For a thorough sample of what’s included in the ACS, look at the demographic profile tables for social (DP02), economic (DP03), housing (DP04), and demographic (DP05) variables.

Use the ACS when:

  • You need detailed socio-economic indicators about the population
  • You need the most recent data for these indicators
  • You’re not working with data below the census tract level
  • You can live with the margins of error associated with the estimates
  • Use the 1-year averages when you are looking at just large places with more than 65k people and large population groups
  • Use 5-year averages to study all areas of a given type, small areas and population groups, and to reduce the size of the margin of error for larger areas and groups

Population Estimates Program (PEP)

Population Estimates Program

The Population Estimates Program (PEP) is used to create basic, annual estimates of the US population for large areas. Using the latest DEC as a starting point, the Bureau takes data on births, deaths, and domestic and international migration to estimate what the population is the following year, and then creates a new estimate each year on July 1st. The estimates are created at the county level, and are rolled up to states and metropolitan areas and disaggregated down to census places (cities and towns). Once a new DEC is taken, the Bureau will go back to the previous decade and issue a set of revised estimates to approximate what actually happened.

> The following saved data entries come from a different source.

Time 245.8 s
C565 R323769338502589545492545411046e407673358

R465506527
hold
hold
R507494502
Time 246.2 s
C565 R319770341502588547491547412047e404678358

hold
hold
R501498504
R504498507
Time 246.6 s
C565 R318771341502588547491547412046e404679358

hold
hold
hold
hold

Besides the total population, estimates are created for age, gender, race, and housing units. The PEP is also a source for the components of population change for each place (births, deaths, migration), which the Census Bureau compiles from other sources. Since this is a much smaller dataset compared to the DEC or ACS, PEP data can be downloaded in pre-compiled spreadsheets directly from the PEP website, in addition to the American Factfinder and APIs.

Use the PEP when:

  • You just need basic demographic variables for large geographic areas
  • You’re interested in annual population change
  • You want a simple dataset to work with
  • You’re interested in the components of population change

Current Population Survey (CPS)

Bureau of Labor Statistics

The Current Population Survey (CPS) is a monthly survey of 60,000 households that’s sponsored by the Census Bureau and the Bureau of Labor Statistics (BLS). It’s designed to provide national estimates for a variety of demographic and labor force indicators on a regular basis. The same household is: interviewed for 4 consecutive months, not interviewed again for 8 months, interviewed again for 4 consecutive months, and then is removed from the survey.

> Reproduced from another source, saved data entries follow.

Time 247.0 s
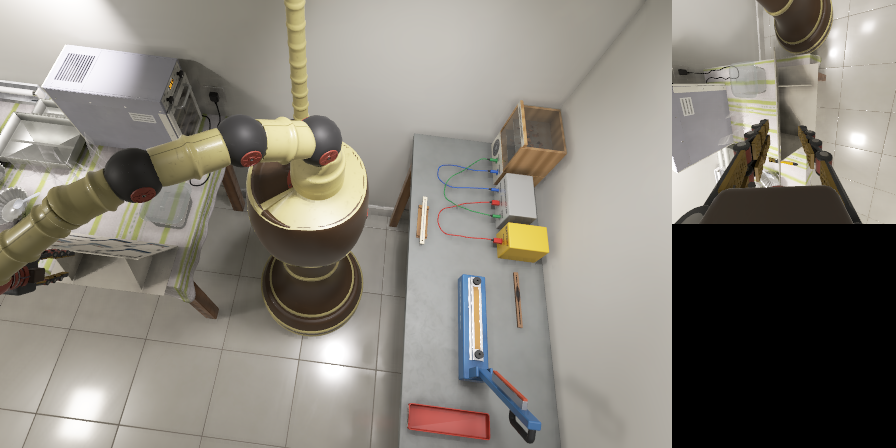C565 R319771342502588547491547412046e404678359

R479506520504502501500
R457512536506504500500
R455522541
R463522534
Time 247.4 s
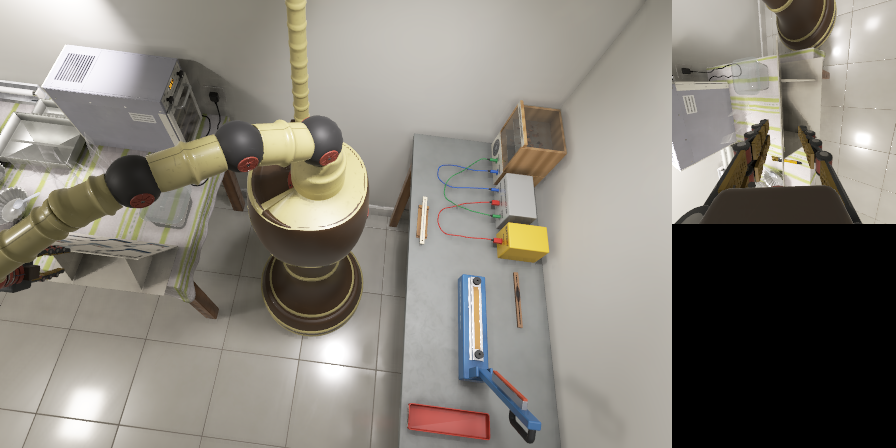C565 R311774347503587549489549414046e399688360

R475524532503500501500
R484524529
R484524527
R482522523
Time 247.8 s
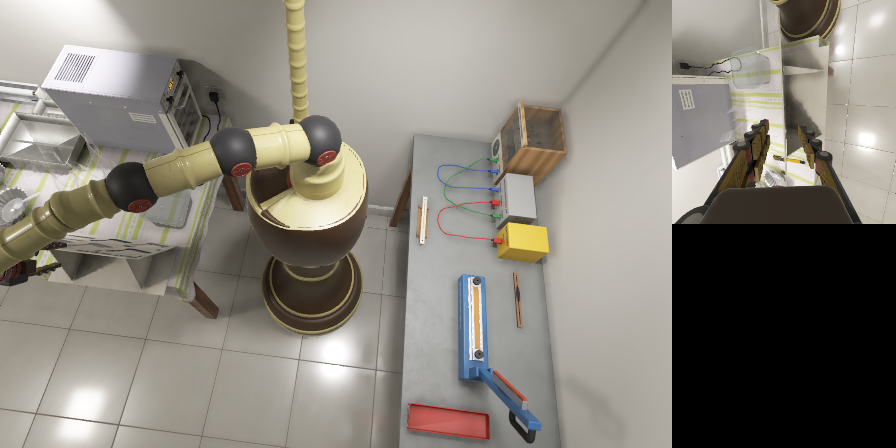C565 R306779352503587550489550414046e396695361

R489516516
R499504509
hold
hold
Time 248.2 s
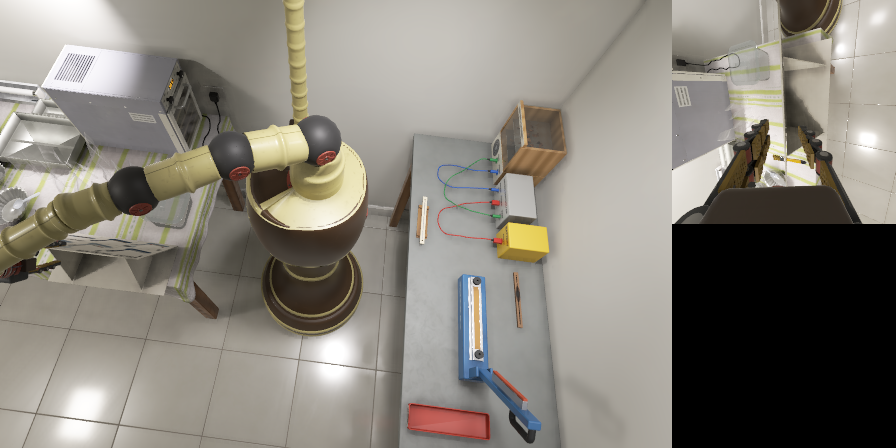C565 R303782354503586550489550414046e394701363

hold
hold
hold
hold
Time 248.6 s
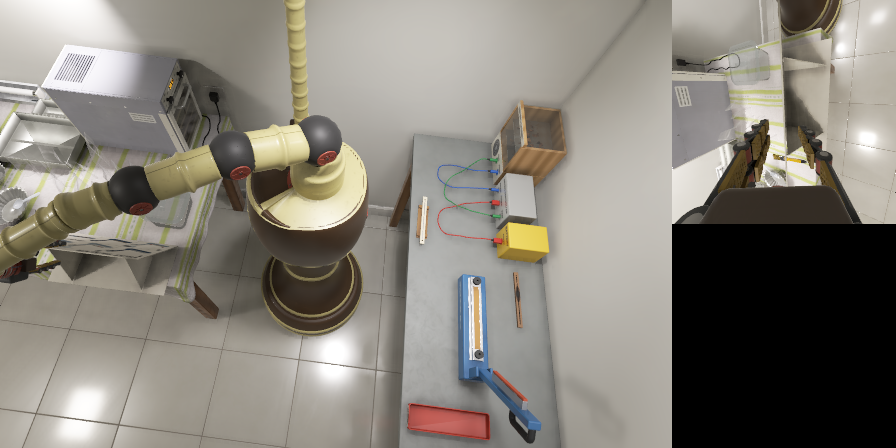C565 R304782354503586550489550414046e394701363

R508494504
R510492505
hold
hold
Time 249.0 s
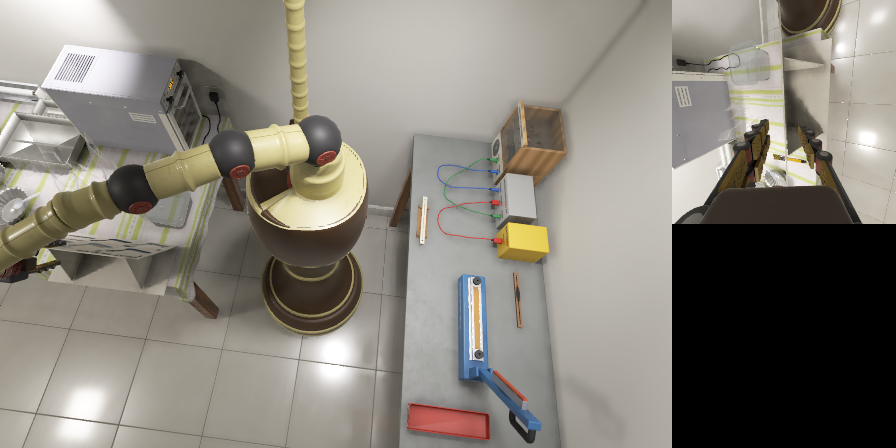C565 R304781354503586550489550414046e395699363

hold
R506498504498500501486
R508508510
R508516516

Some questions like employment and unemployment are asked repeatedly each month, other questions are asked only during certain months at regular intervals (for example, every two years in November a question is asked about voter registration and participation), and other questions are special topics that are asked on a one-time or limited basis.

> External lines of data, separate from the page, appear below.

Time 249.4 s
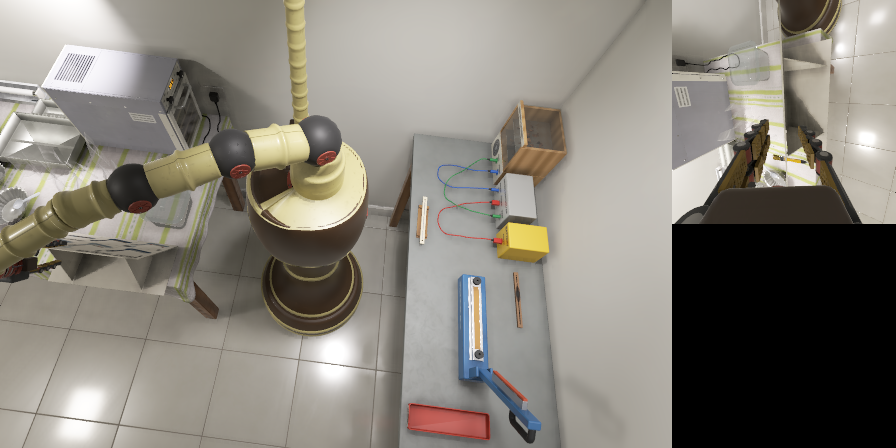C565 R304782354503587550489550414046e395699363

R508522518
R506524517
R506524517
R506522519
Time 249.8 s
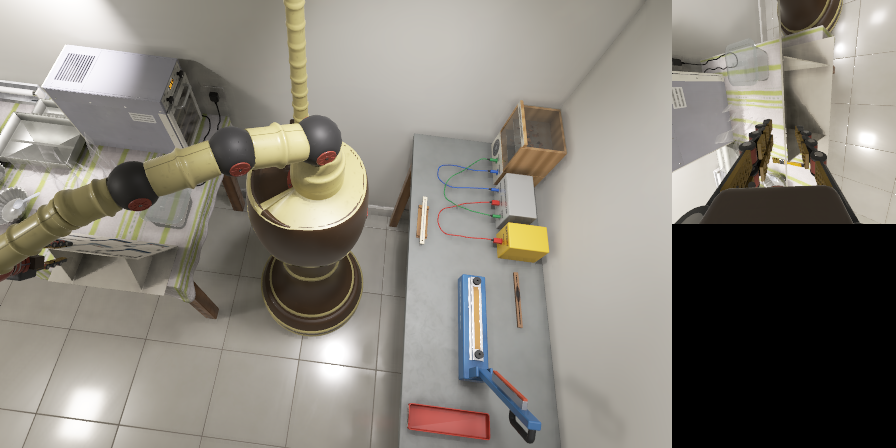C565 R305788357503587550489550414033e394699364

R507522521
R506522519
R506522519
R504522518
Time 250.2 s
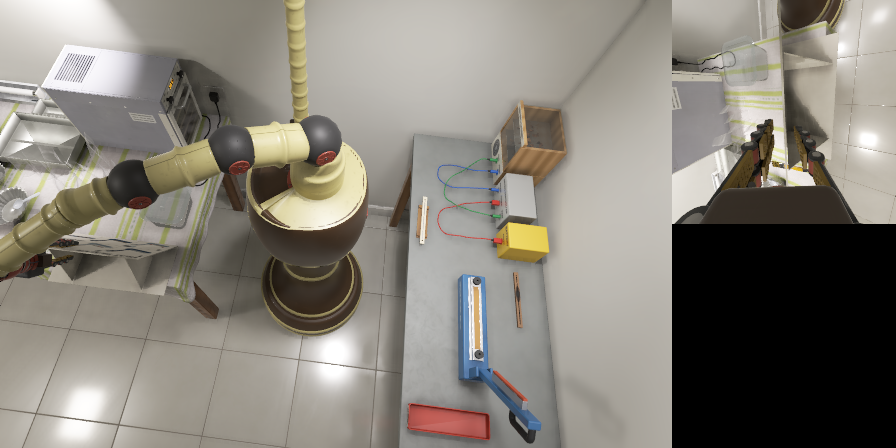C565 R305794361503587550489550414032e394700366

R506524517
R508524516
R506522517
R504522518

Some of the most important indicators are tabulated and published as annual estimates directly on the CPS website, while many of the labor force statistics are published monthly or annually on the BLS website. Given the small sample size of the CPS relative to the ACS, it’s more common that researchers will manipulate the raw CPS data (the individual responses) to create their own estimates and cross-tabulations. The CPS website has some tools for doing this, and IPUMS USA is a popular tool as well.

Given the size of the sample, CPS estimates tabulated by the Census or BLS are published at a national or regional level, and in limited cases at the state level. Aggregated, summarized data is published with margins of error at a 90% confidence interval.

Use the CPS when:

  • You need monthly or annual, detailed demographic or labor force data for the entire country or for large regions
  • You’re looking for special topic data that’s not published in any other dataset
  • You’re comfortable working with microdata if the data you’re looking for has not been aggregated or summarized

Business Patterns and Economic Census

Economic Census

The previous four sources provide data on population and housing units. If you’re looking for data on businesses, here are the two most common options.

The County and ZIP Code Business Patterns provides annual counts of the number of businesses for states, metropolitan areas, counties, and ZIP Codes that includes the number of employees, establishments, and wages. It also provides counts of establishments classified by the North American Industrial Classification System (NAICS). You can look at broad (i.e. manufacturing, retail, finance & insurance) or narrow (auto parts manufacturers, department stores, commercial banks) NAICS summaries. If a particular area has fewer than 3 businesses of a specific type the data isn’t disclosed for confidentiality reasons. The data is generated from the Business Register, which is a government master file of businesses that’s updated on an on-going basis from several sources.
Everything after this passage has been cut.